If we wanted to we could define our own isotope labelling schemes, but for now we will leave the default set and see how such schemes are used at various points within Analysis. First have a look at M:Molecules:Atom Browser, choose the Chain to be "Default:A" and select only the [C] button (turning other element types off as required). Now  in the labelling scheme pulldown on the {Options} tab select "13Glycerol". You will see that selection of the labelling scheme has removed some of the atom options; these are now deemed to be unlabelled and hence invisible. Referring back to what we discovered about alanine in this labelling scheme, note that there is no Ala CA labelled.

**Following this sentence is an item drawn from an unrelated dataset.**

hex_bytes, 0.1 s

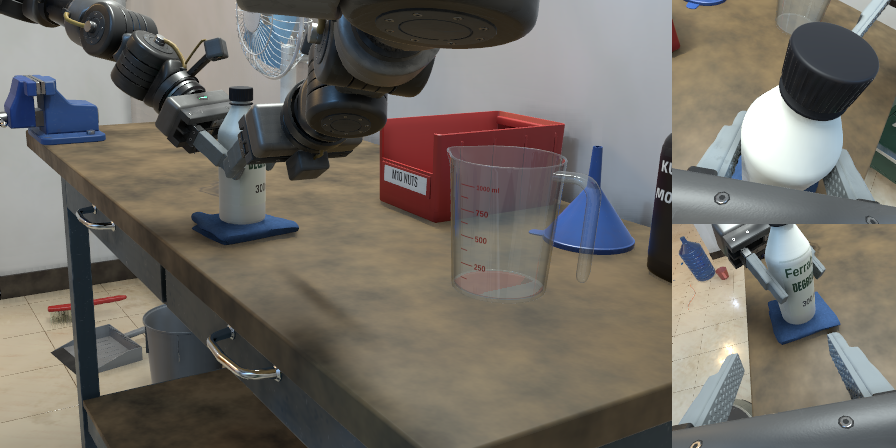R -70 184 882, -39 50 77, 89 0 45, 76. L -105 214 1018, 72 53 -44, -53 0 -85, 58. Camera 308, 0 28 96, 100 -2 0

Now change the labelling scheme to "GAFY"; which represents a situation where only four kinds of residue have 13C labelling (i.e. glycine, alanine, phenylalanine & tyrosine). Looking at the carbon atoms in the sequence you will see that most are not shown, indeed only those for Gly, Ala, Phe & Tyr are shown, consistent with the labelling pattern. So you see that overall if you have a labelled molecule in your NMR sample as long as you select the correct scheme you will be presented only with those atoms which it ought to be possible to assign to.

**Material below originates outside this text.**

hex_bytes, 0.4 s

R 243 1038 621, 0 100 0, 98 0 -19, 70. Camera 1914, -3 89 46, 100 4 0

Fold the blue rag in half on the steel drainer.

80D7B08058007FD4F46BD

Labelling schemes can also affect assignment options, as well as atom options. To illustrate this go to window 1 and select toggle the [HSQC:115] spectrum on (you may need to select [Spectra] to do this). With the mouse over one of the assigned peaks press the <a> key to bring up the Edit Assignment popup. You will see that the F1 (1H) dimension and F2 (15N) dimension both have resonances assigned to them, as indicated in the left hand tables. In the right hand tables note that both dimensions have one or more resonance possibilities (and one of these will be chosen for the assignment). Now in the Labelling Scheme pulldown select "uni_15N13C2H" to pretend that we have a triple-labelled sample with deuterium instead of 1H. Note how with this scheme selected the hydrogen resonance possibilities disappear from the top right table; under such a labelling scheme it ought not be possible to assign 1H resonances.

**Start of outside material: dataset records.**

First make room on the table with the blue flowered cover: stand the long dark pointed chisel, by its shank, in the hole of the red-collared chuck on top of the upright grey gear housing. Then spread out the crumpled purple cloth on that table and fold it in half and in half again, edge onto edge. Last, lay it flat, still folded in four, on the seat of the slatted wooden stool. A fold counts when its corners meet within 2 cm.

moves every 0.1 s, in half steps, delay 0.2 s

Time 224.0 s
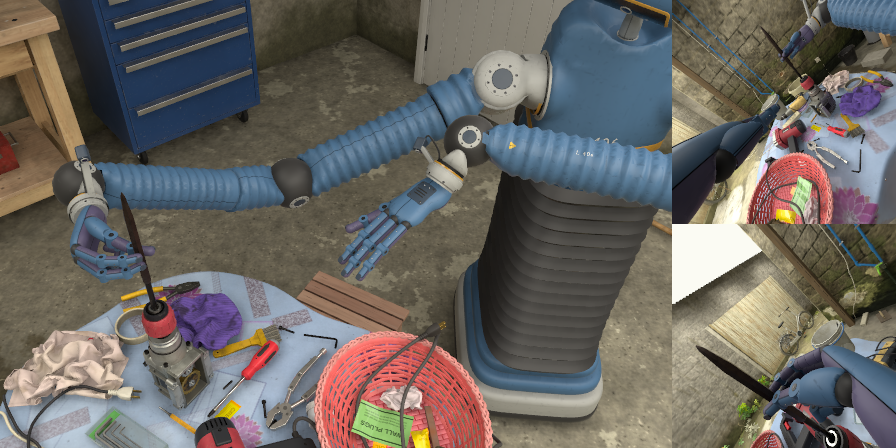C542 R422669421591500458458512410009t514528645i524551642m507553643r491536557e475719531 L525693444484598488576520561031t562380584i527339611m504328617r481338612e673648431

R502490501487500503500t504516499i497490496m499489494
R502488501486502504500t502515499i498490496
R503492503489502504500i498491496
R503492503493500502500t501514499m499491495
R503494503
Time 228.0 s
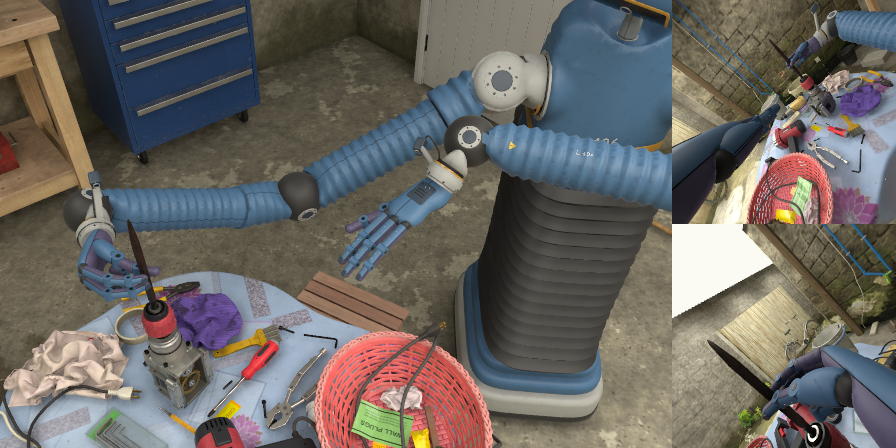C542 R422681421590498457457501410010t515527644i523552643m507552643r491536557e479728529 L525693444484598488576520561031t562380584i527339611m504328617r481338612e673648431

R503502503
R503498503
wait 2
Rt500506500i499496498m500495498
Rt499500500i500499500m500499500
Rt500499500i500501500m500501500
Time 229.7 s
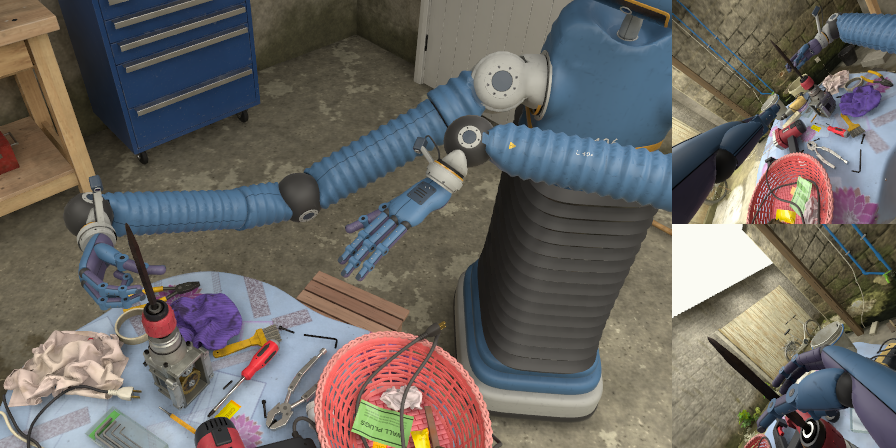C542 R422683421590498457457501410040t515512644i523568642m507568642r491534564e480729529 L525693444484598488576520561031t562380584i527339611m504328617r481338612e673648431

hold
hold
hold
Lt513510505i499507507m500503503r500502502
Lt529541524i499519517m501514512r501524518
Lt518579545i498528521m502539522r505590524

Finally we will look at how a labelling scheme can also be used to filter out impossible combinations when generating distance restraints. Select M:Structure:Make Dist Restraints and then set the Peak Lists pulldown menu in the resulting popup to be "C-NOESY". Now press [Make Shift Match Restraints] after a while you will see that this generates arouns 1107 distance restraints for our carbon NOESY experiment. And clicking on the {Restraints} table on the Restraints & Violations popup you will see that these restraints are highly ambiguous. Now return to the Make Distance Restraints popup and change the labelling scheme to "2Glycerol", set the minimum isotope fraction to 0.25 and then click [Make Shift Match Restraints] once again. Once the restraint generation is complete (it takes longer this time because of the labelling scheme), return to the restraint table and select the second restraint list in the pulldown menu. Note that this time we have generated fewer restraints (and that the restraints are less ambiguous). This is because we have only pairs of protons where the bound carbon is labelled in the scheme.